Der Promotionsstudiengang ›Migrationsforschung und Interkulturelle Studien‹ bietet Promovierenden verbindliche und verlässliche Betreuung in einem strukturierten Rahmen, ohne die Freiheit, die Selbstverantwortlichkeit und die Vielfalt der Promotionsformen und Promotionswege einzuengen. Alle Mitglieder des IMIS sind am Promotionsstudiengang beteiligt. Die Promotion wird im Rahmen der Promotionsordnungen der Universität Osnabrück für die Fachbereiche bzw. Fächer Sozialwissenschaften, Kultur- und Geowissenschaften, Erziehungs- und Kulturwissenschaften, Psychologie, Rechtswissenschaften sowie Sprach- und Literaturwissenschaft in der jeweils gültigen Fassung durchgeführt.
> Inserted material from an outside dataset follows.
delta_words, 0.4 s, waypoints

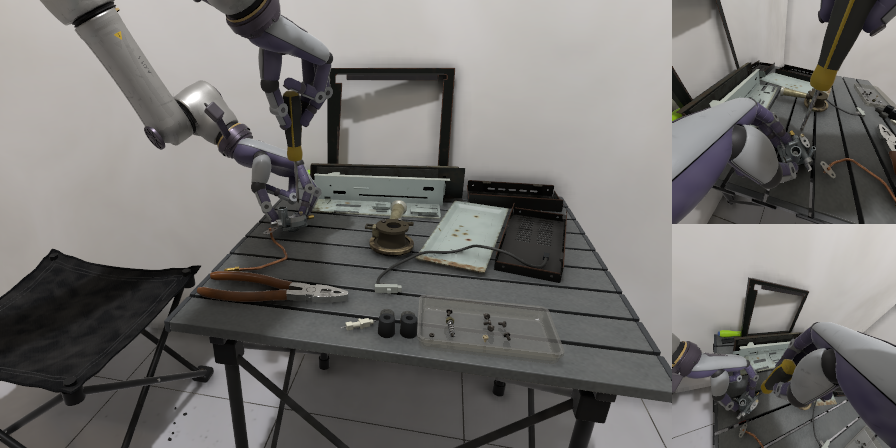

Demgemäß wird nach Erbringung der erforderlichen Promotionsleistungen der akademische Grad einer Doktorin oder eines Doktors der Philosophie (Dr. phil.), der Sozialwissenschaften (Dr. rer. pol.) oder der Rechtswissenschaften (Dr. iur.) verliehen.

Der Promotionsstudiengang ›Migrationsforschung und Interkulturelle Studien‹ zielt darauf,

  1. die wissenschaftliche Ausbildung der Promovierenden im Rahmen eines strukturierten Umfeldes zu vertiefen,
  2. die Vielfalt der jeweiligen diziplinären Beschäftigung mit Aspekten von Migration, Integration und Interkulturalität zu nutzen und interdisziplinäre Vernetzungen zu erweitern,
  3. im Dialog von Betreuerinnen und Betreuern sowie Promovierenden neue Ansätze der interdisziplinären Migrationsforschung kennenzulernen und anzuwenden,
  4. Inhalte und Herangehensweisen der jeweiligen Arbeiten zu diskutieren sowie aus dem Blickwinkel der verschiedenen beteiligten Disziplinen zu beleuchten und damit
  5. die Voraussetzungen für den Abschluss von erfolgreichen, die wissenschaftliche Debatte voranbringenden Dissertationen zu fördern.